Empower Wisconsin | July 1, 2020
By M.D. Kittle
MADISON — With apologies to Harry Truman, the buck never stops with Gov. Tony Evers.
The governor’s office says there’s no written record of anyone authorizing the May 14 secret recording of a meeting with Republican leadership. The meeting occurred the day after the Wisconsin Supreme Court’s ruling invalidating the Evers administration’s public health lockdown.
If the governor and his Nixonesque crew think Tapegate is going to quietly go away, they are rudely mistaken.
“The fact that no evidence of authorization to record the call exists just raises more questions,” Senate Majority Leader Scott Fitzgerald (R-Juneau) said in a statement Tuesday.
“Is the governor’s office harboring someone who committed a felony? It’s clear that the governor thinks he can hide from this and that it will just go away — that’s totally unacceptable,” the senator added.

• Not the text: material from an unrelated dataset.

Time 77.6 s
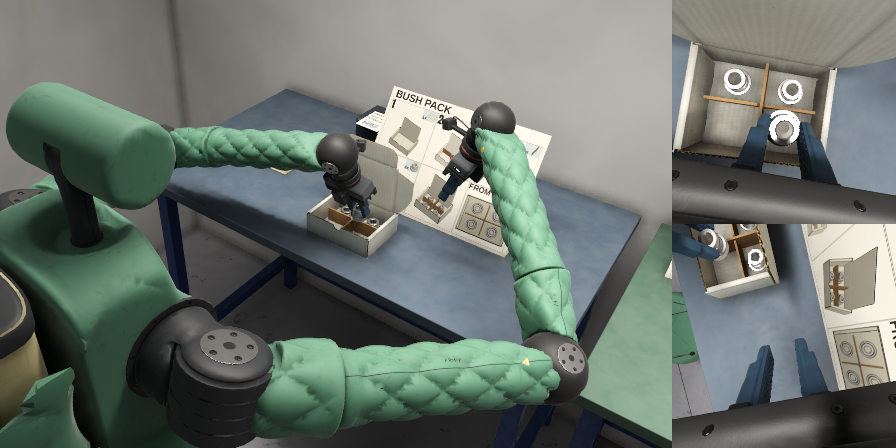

Someone recorded the meeting between Evers, two top administration officials and Fitzgerald, Assembly Speaker Robin Vos (R-Burlington) and members of their staff. Team Evers just isn’t saying who.
The Milwaukee Journal Sentinel on Tuesday reported that the governor’s office released a brief letter in response to an open records request. In it Evers’ lawyers said there was no record of anyone authorizing the recording of the call.
In response to Empower Wisconsin’s open records request asking if the governor’s office had made more clandestine recordings of Republicans, Evers’ Office of Legal Counsel wrote that it had “no other responsive records.”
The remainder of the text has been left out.